良久,又许是片刻,她终于些许的平静下来,身子颤得没那么厉害,但依旧是紧紧抓着他身前的衣服,她往后轻轻退后了些,擦擦自己脸上的泪,声音带着哭后特有的调子,手心,不由攥得更紧了些,她微低着头,长长的头发遮住大半的脸,微黄的灯光下,沈白看不清她的脸。
低低的,她的声音传来,她说……
“那……他呢。”
喉咙里堵住了似的,她停顿着才能把话说完全了似的,她说:“他,我父亲,赵宏山……他为什么……为什么这么恨你,他……是不是……”
话,一句比一句来得艰难。
她紧攥的手背青筋暴起,血管几乎从她薄薄的手背爆裂似的,她说:“他……跟你方才说的,是不是……也有关系。”
终于说完,仿佛用尽了所有的气力似的,她连抬头的动作都变得艰难,亦或是不敢去看他的脸……
她在怕。
他的话,赵宏山的话,张兰芝的话,赵子晴的话……
短短的时间里接受了太多的东西,似乎一瞬之间她的生活翻天地覆,从前那些顷刻间崩塌消失,她还未能抓住一波,另一波便更加凶猛强势的袭来,把她奋力找到的落脚之处炸得四分五裂,让她没了容身之地……

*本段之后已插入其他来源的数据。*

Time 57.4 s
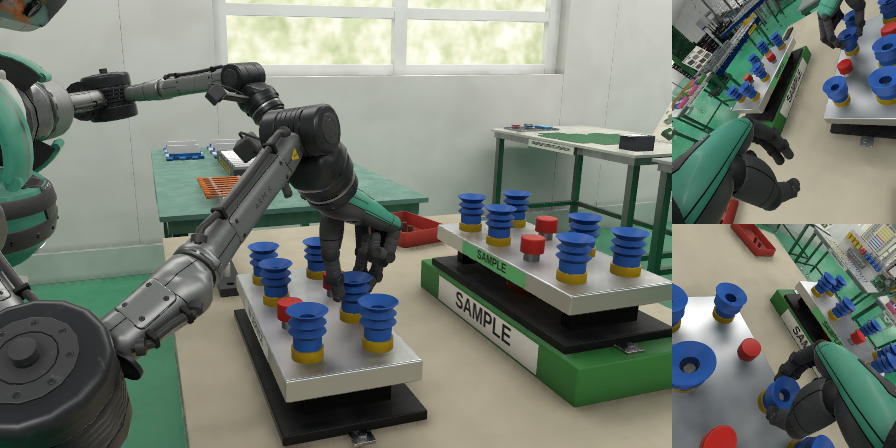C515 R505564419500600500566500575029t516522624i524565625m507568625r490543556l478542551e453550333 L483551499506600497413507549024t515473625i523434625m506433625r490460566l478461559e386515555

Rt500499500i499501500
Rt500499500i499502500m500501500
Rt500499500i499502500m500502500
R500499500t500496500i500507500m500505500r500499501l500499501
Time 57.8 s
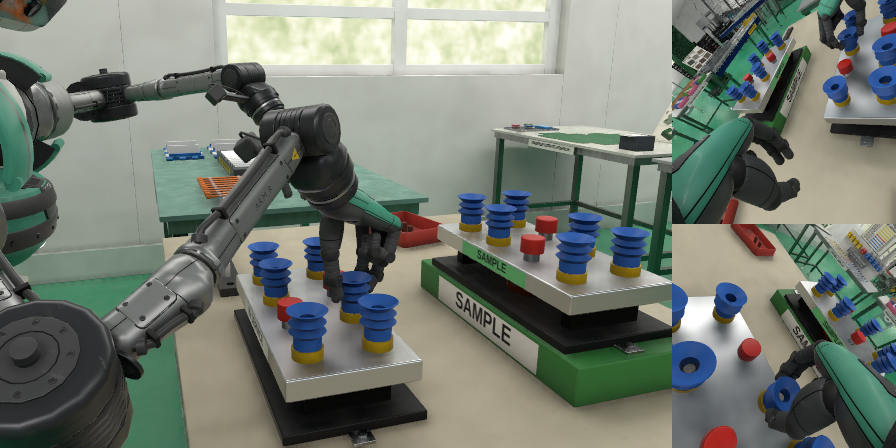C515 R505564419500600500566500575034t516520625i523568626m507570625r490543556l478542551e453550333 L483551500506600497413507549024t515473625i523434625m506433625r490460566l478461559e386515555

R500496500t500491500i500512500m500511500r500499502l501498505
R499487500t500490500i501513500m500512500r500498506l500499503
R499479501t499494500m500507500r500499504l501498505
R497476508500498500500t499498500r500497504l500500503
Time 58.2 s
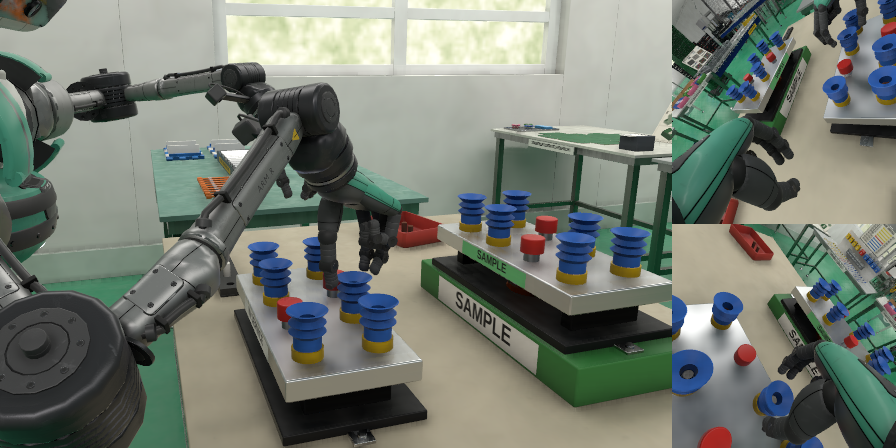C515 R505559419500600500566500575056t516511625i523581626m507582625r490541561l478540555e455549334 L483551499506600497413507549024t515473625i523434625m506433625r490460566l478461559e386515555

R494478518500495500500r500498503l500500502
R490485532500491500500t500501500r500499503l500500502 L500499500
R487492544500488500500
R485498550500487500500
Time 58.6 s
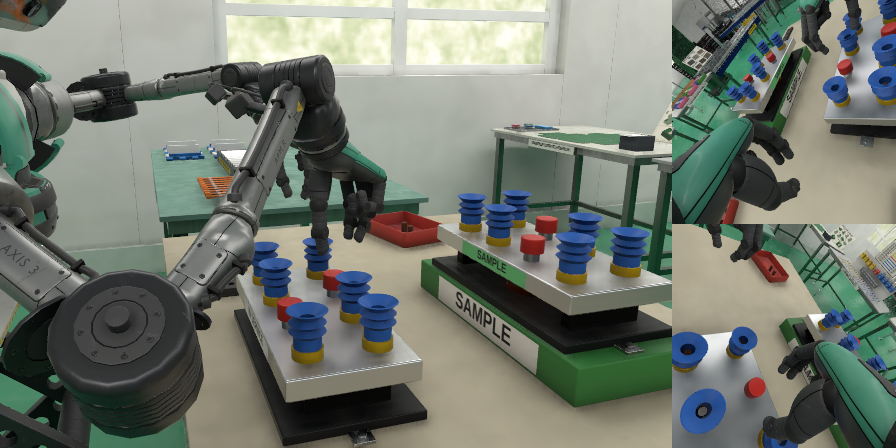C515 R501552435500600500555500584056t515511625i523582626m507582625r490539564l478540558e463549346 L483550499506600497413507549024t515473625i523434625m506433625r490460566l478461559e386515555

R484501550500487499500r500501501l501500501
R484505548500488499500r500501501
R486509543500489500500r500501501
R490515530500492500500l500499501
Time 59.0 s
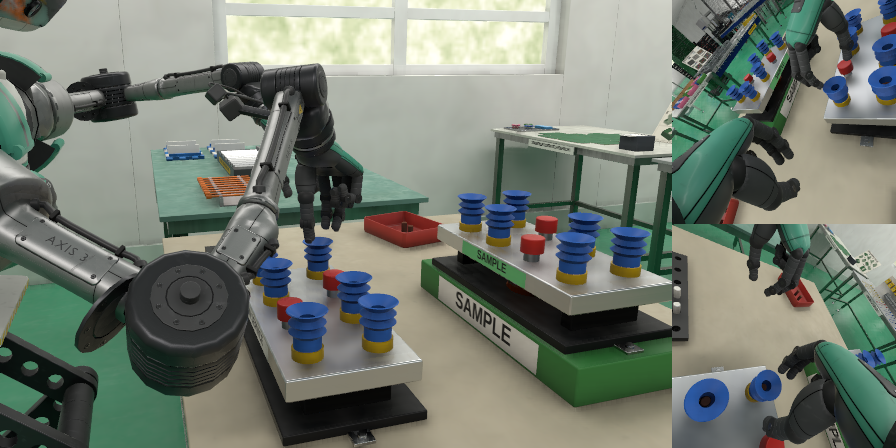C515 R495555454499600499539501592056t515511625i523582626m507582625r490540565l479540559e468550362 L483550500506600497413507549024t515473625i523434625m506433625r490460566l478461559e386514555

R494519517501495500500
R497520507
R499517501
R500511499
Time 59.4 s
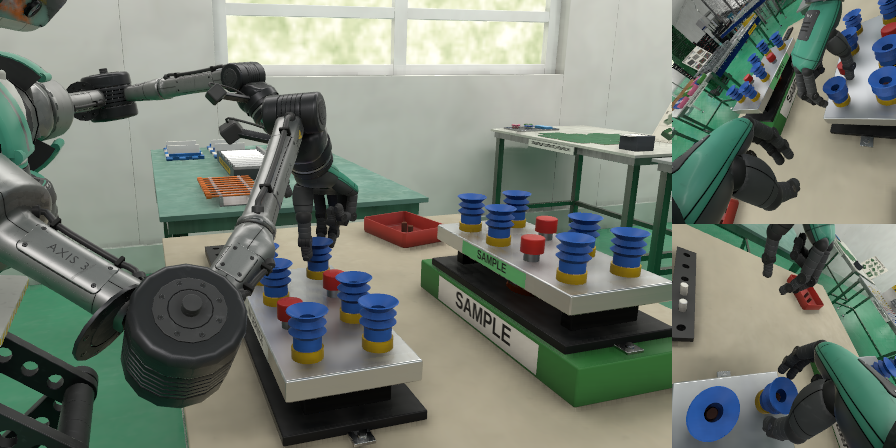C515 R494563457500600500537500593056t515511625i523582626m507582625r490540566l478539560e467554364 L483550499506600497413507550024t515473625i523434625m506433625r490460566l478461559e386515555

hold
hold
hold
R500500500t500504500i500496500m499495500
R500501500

身处漩涡,微一抬手抓住的就是让她战栗的消息,可隐隐的,她知道这些事的背后一定是有原因,没什么没有缘由的爱,更没有没有缘由的恨……
赵家,赵宏山那么针对沈家的原因,不惜利用自己妻子女儿的原因,隐隐的她能抓住些什么,终于问出了口,却突然……
开始畏惧他的回答。
低低的,他的叹息声传来。
她的心跟着狠狠缩了下。
“傻瓜。”他的叹息声落下,“不要胡思乱想,你父亲他恨的,确切的说,是我父亲,原因……不是你想的那般。”
他声音在叹息里显出一份异样的温柔,这份温柔让莫羡开始觉得,他知道她在想什么……
他,知道她在怕什么……
“当年,我在这个房间见到的另一个男人,不是你父亲。”
她猛地抬头,眼睛瞪大,瞳孔里骤然剧烈的波动,“你……你是说……”
“嗯,我确定不是赵宏山。”
说话的时候他抬手,指腹落在她的额角,深黑的眸子里映着她的样子,他说:“是不是觉得,我会变成现在的样子,是因为我母亲的死。”
“难道……不是吗?”她大大的眼睛里,剧烈波动的情绪下,映着他平静的表情。
薄唇微启,他说:“那件事,只是其一。”
“其一……”
她呢喃一般重复着,方才……那些已经让她快要无法承受的事……那些所有的事情加起来,才算是……其一?
她看着他,看着这个仿佛不会情绪波动的男人,想象当年还是小小少年的他,到底……是如何承受这一切……
那与这些事比肩的“其二”,又到底……是什么……
温热的指腹摩挲过她的额角,他微转了头往里面看去,说:“我带你去里面小房间。”